Иногда, вечерами сидя в кресле, в зале и болтая обо всём на свете, я ловила себя на мысли о том, что Дамис прожил богатую на события на жизнь. Порой он так уверенно и с такими подробностями рассказывал случаи из всемирной истории, что я начинала думать о том, что всё происходило на его глазах. 'Наверное, он очень начитан, и многое знает' — это было для меня единственным объяснением.
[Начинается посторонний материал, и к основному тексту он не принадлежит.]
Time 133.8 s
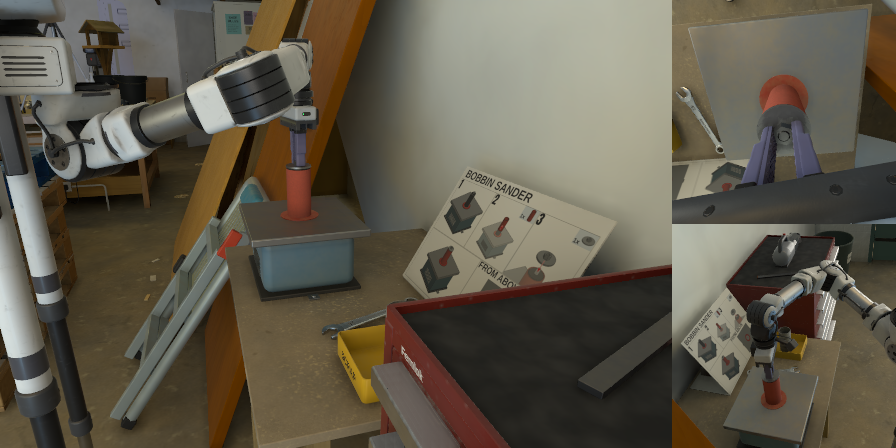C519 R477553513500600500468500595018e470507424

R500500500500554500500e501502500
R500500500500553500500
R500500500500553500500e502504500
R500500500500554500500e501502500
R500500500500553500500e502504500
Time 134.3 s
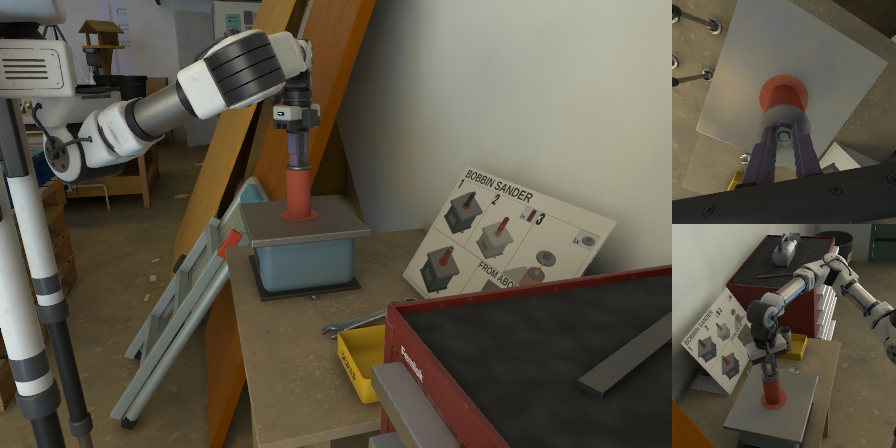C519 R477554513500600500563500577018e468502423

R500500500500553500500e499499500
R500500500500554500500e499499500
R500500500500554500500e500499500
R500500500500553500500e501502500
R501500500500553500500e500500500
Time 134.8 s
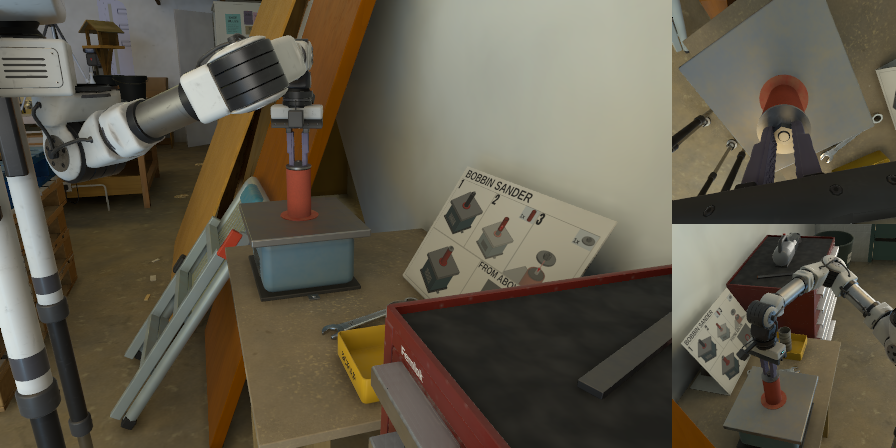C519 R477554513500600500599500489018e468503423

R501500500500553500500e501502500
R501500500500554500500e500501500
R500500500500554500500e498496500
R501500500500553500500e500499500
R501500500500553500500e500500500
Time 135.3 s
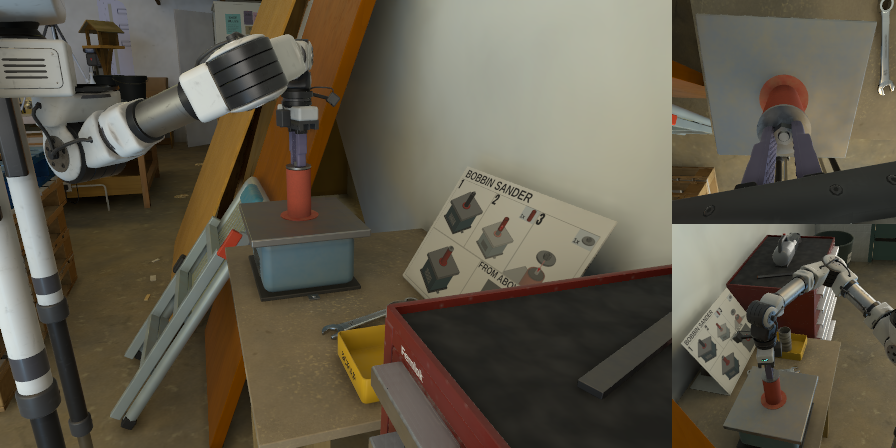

И слушая его, я иногда чувствовала себя глупым ребёнком. 'Мне до него ещё учиться и учиться. И это странно. Ведь я далеко не дура, потому что всегда тянулась к знаниям, но мой уровень явно не дотягивает до уровня Дамиса. И при этом он в свои двадцать нигде не учиться, хотя если учесть его уровень интеллекта и богатство его семьи, он может учиться в лучших университетах мира. Почему так?' — ответа на этот вопрос я до сих пор не получила, потому что он всегда отшучивался, говоря, что учебные заведения не для него.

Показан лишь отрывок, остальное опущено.